Katie’s story illustrates that since women’s and men’s communications styles are different, what might work well in male culture—bravado and assertive displays of competence—can be off-putting for women. It’s incumbent upon salespeople to learn the cultural norms of female conversational styles, or risk turning off their customers without ever understanding why.
Women factor in the needs of people who aren’t there
When women shop, they constantly evaluate how their purchases might impact the people they care about most. They automatically factor in the needs and opinions of these friends, family members, and colleagues, even if they are the sole decision maker in a transaction. It’s important to address these absent influencers during the sales process by asking your prospect if there are other people who will be using the product or involved with it in some way. By doing so, you may be able to surface unspoken barriers to sale. Think of these absent people as a woman’s mental version of a Broadway cast. It’s up to you to find out who else is in her play.
“When my husband and I bought a family car, we wanted an SUV, but we made sure to buy one with a handle inside the door so that my elderly mother could get in and out of it easily,” said Jill, a thirty-something mother of three. “Some of the SUVs have a really high step-up. And even though my
mom lives in Iowa and only visits three or four times a year, I still felt that it was important that she be able to get in and out of our car with no trouble, and that was a big factor in our purchasing decision.” Jill’s elderly mother didn’t accompany her on her new-car search, and doesn’t even live in her state, but she was there as an invisible part of Jill’s decision-making process.
Women are more interested in product benefits than specs
As we learned in the last chapter, women are far more interested in the
what
than in the
why
. It’s more powerful to say, “This side-by-side refrigerator/freezer can hold sixteen frozen pizzas,” than to say, “This side-by-side refrigerator/freezer is thirty cubic feet.” Cubic feet and other commonly used measurements that describe size just aren’t meaningful to most people. The same thing goes for acronyms, the scourge of business-to-business selling experiences. Forget them. Instead, speak in practical terms and paint pictures with stories.

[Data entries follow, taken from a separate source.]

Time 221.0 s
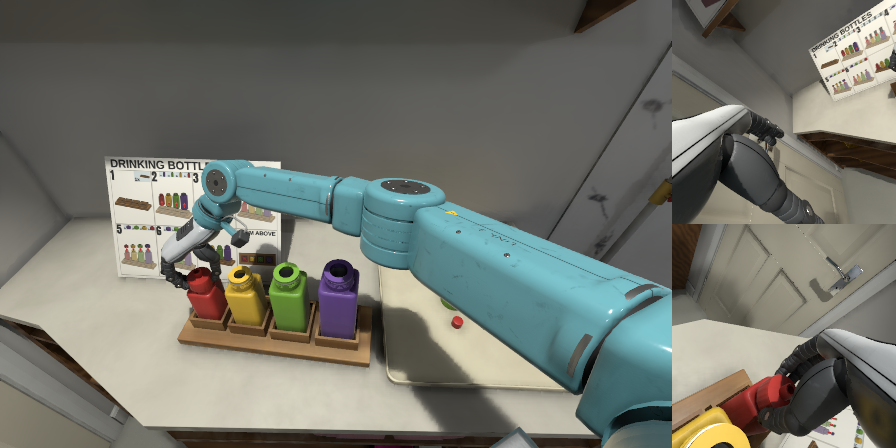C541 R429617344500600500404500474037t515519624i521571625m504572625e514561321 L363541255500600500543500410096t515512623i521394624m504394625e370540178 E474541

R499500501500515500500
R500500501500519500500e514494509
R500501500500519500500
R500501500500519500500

I once called Allstate to check on pricing for auto insurance, and instead of leaping right into a complicated discussion of premiums, deductibles, and liabilities, the salesperson painted pictures of how I would use the service, through stories like this: “Imagine if you got caught in a snowstorm on the side of the road on Thanksgiving Day and you had family coming over for dinner. If you got an Allstate plan, we’d make sure you got home quickly and safely.” Wow. Painting such a vivid picture had a more powerful effect on me than any discussion of policy terms ever could. The
policy discussions would come later, but capturing my imagination at the beginning of the sales process was the most important part.